Three-dimensional radiologic–pathologic correlation of medication-related osteonecrosis of the jaw using 3D bone SPECT/CT imaging

Objectives: The aim of this study was to assess a three-dimensional (3D) correlation between preoperative 3D bone single photon emission CT (SPECT)/CT, which allows the visualization of radiotracer uptake on 3D volume-rendered CT images, and histopathological characteristics in the medication-related osteonecrosis of the jaw (MRONJ). Methods: We conducted a full histopathological assessment of the resected jaws in four patients with Stage 2 or 3 MRONJ. The pathologic results were classified as follows: necrosis without any tissue vascularity (N + V-), necrosis with both vascularity and acute inflammatory cell infiltration due to bacterial infection (N + V+I+), necrosis with regenerative vasculature but no inflammatory cell infiltration (N + V+I-), and chronic inflammation without massive necrosis (N-V +I+). These classifications were correlated with imaging results.
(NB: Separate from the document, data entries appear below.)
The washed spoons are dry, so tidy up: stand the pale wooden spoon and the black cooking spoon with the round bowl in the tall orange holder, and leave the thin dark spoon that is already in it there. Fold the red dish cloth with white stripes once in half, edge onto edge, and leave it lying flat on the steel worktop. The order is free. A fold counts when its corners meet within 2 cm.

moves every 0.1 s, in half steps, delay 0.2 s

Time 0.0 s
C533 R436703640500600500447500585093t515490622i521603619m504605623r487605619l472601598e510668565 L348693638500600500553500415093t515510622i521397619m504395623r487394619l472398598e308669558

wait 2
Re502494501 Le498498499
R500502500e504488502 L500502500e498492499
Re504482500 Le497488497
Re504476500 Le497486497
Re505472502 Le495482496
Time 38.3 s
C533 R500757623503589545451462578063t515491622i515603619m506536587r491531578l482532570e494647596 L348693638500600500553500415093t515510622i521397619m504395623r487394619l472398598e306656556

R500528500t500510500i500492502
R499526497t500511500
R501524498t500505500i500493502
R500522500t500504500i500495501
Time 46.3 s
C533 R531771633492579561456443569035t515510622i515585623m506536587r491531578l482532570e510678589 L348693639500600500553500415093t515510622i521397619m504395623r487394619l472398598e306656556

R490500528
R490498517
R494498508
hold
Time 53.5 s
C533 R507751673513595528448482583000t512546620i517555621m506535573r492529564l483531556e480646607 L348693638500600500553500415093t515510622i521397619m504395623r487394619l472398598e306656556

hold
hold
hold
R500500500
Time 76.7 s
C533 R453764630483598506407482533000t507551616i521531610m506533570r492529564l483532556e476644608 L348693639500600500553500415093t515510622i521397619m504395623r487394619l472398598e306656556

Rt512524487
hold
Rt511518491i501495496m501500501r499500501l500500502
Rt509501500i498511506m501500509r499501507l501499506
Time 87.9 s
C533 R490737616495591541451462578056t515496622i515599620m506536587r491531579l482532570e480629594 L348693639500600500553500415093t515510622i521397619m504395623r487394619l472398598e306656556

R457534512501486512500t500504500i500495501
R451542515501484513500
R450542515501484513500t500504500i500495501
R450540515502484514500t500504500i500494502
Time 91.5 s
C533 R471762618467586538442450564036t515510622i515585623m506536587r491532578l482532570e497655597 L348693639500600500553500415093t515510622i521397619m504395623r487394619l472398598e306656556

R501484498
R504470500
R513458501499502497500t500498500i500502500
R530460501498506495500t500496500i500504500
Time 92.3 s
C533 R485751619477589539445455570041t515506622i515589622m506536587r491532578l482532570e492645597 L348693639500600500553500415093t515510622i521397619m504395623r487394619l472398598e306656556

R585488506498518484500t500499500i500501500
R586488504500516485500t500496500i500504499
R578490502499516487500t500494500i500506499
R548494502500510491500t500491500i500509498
Results: The N + V- areas visually represented the area of necrotic bone exposed to the oral cavity and were consistent with defect area of radioisotope uptake in SPECT/CT. The N + V- areas were surrounded by the N + V+I + areas where increased radiotracer uptake was clearly seen. Also, abnormal uptake was found in both of the N + V+I- and N-V +I+ areas. The extensive surgical resections from necrotic core to bloody viable margins were performed in all cases, although one had the recurrence of MRONJ at the margin showing abnormal uptake that histologically represented the N + V+I- area. Conclusions: Radiologic–pathologic correlation of MRONJ could be achieved using 3D SPECT/CT. The presence of regenerative vascularity with necrosis or inflammation seemed to determine bone metabolism in MRONJ. The recurrence of MRONJ was observed in one case, and 3D SPECT/CT had preoperatively depicted the recurrence site.